Lawmakers Challenge HSBC on Hong Kong Activist’s Frozen Accounts

Lawmakers Challenge HSBC on Hong Kong Activist’s Frozen Accounts
Former pro-democracy lawmaker Ted Hui Chi-fung appears outside West Kowloon Magistrates' Courts in Hong Kong, on Nov. 19, 2020. (Lam Yik/Reuters
Reuters
Updated:

An international coalition of lawmakers has written to HSBC Holdings Chairman Mark Tucker, calling on the bank to unfreeze Hong Kong pro-democracy activist Ted Hui’s accounts.

In a letter, the Inter-Parliamentary Alliance on China, a group of legislators from countries including Britain, Australia, Japan, and the United States, criticized the bank for its freezing of accounts belonging to activists associated with Hong Kong’s pro-democracy movement.

“HSBC has failed to give evidence of any court order or police warrant to carry out this action and have refused to publicly respond to concerns raised by Hui and his family,” according to the letter.

The letter added it was “highly concerning” that Hui’s family members’ accounts have also been frozen, despite not having been subject to any charges.

An HSBC spokeswoman said the bank was “unable to comment on individual cases, but the Hong Kong Police explained publicly in early December the reasons for instructing banks to freeze accounts related to Mr.

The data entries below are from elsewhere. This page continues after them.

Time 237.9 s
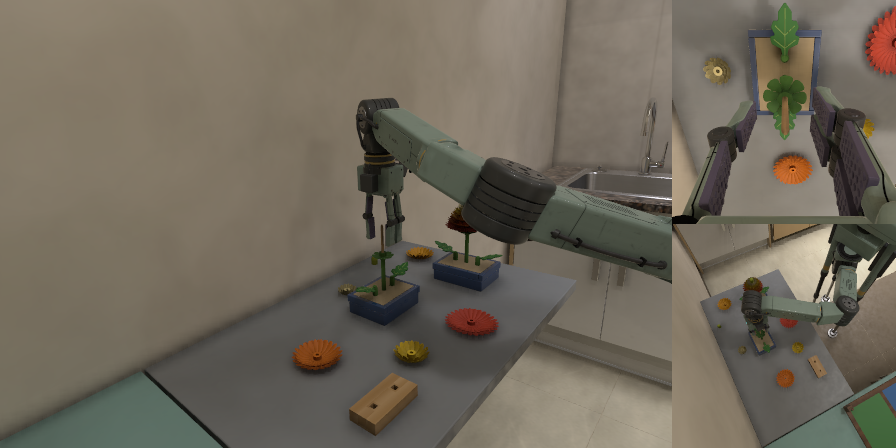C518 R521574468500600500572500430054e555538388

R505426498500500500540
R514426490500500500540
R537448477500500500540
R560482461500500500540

Hui and his family.”

The bank also said it had no choice but to comply with specific legal instruction by police authorities in Hong Kong to freeze the accounts of somebody under formal investigation.

Hui, a former Hong Kong lawmaker, said in December his local bank accounts appeared to have been frozen after he said he would seek exile in Britain to continue his pro-democratic activities.

British lawmaker Chris Bryant told the bank’s Chief Executive Officer Noel Quinn last month that HSBC was “aiding and abetting one of the biggest crackdowns on democracy in the world,” during a hearing.